Nos creíamos poderosos, sabios, imparables. El mundo era nuestro. Podíamos recorrerlo en cuestión de horas y conseguir todo lo que quisiéramos a golpe de clic. La globalización y los mercados nos habían abierto la puerta a millones de opciones que hace unas pocas décadas no podíamos ni imaginar. Habíamos acelerado nuestra vida para poder abarcar todo lo que se nos mostraba que debiamos lograr.
En nuestro imparable ascenso llenábamos el aire de CO2 y de plástico los océanos, acabábamos con especies animales y hacíamos desaparecer bosques y selvas.

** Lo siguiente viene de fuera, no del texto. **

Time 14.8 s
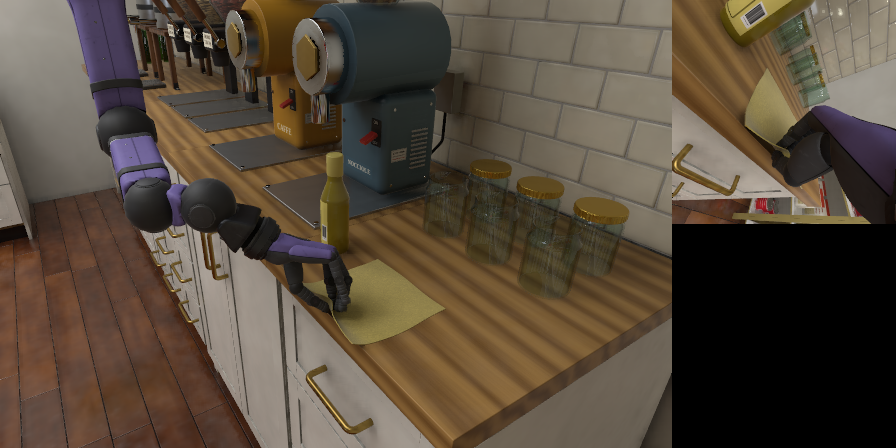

Consumiamos recursos necesarios e innecesarios venidos desde cualquier parte del globo. Comprábamos mucho, desechábamos más.
En un ejercicio de amnesia respecto al siglo anterior, las etapas de precariedad recientes volvían a despertar en nosotros sentimientos excluyentes, ensalzando lo propio y rechazando lo ajeno.
Empezábamos a pensar en dejar de ser humanos vulnerables para convertirnos en dioses autónomos y autómatas.
Está era la ilusión y la trampa que un ser diminuto ha venido a desmontar, bajándonos a la realidad, a la vida, al terreno donde uno puede enfermar y morir, esos dos verbos tabúes que nos provoca panico mencionar.
Es en la soledad, en la enfermedad y en los aledaños de la muerte donde el ego se hace pequeño y nos abandona, dejándonos desnudos y mostrándo que más allá de las ideologías, las creencias, las motivaciones y proyectos personales o cualquier tipo de producto generado por nuestra mente poderosa, necesitamos la unión con el otro para seguir adelante.
Esperamos seguir, y mejor si lo logramos de manera renovada, más consciente, más conectada con nuestras limitaciones y necesidades. Dejando de ser dioses para ser de nuevo humanos.